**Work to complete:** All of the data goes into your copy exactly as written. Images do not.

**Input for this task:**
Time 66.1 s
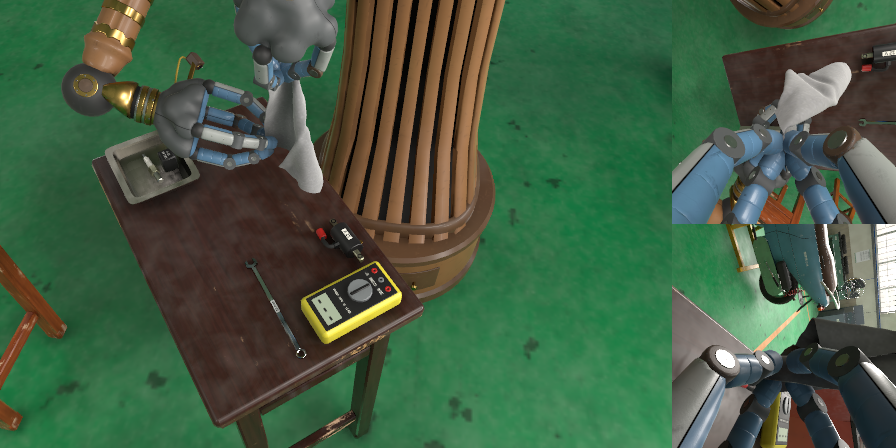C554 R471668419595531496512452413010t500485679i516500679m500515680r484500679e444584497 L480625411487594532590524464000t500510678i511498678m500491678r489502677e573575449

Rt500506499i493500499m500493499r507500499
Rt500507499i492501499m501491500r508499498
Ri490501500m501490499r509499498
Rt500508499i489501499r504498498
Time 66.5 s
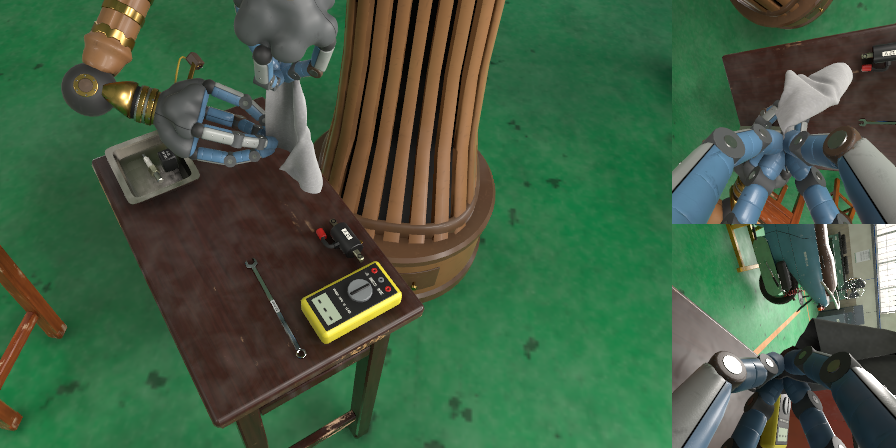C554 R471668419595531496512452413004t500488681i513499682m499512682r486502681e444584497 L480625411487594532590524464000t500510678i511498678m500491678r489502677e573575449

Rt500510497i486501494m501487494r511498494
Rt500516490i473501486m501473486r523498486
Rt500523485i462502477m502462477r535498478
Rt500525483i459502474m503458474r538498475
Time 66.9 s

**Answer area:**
Time 66.1 s
C554 R471668419595531496512452413010t500485679i516500679m500515680r484500679e444584497 L480625411487594532590524464000t500510678i511498678m500491678r489502677e573575449

Rt500506499i493500499m500493499r507500499
Rt500507499i492501499m501491500r508499498
Ri490501500m501490499r509499498
Rt500508499i489501499r504498498
Time 66.5 s
C554 R471668419595531496512452413004t500488681i513499682m499512682r486502681e444584497 L480625411487594532590524464000t500510678i511498678m500491678r489502677e573575449

Rt500510497i486501494m501487494r511498494
Rt500516490i473501486m501473486r523498486
Rt500523485i462502477m502462477r535498478
Rt500525483i459502474m503458474r538498475
Time 66.9 s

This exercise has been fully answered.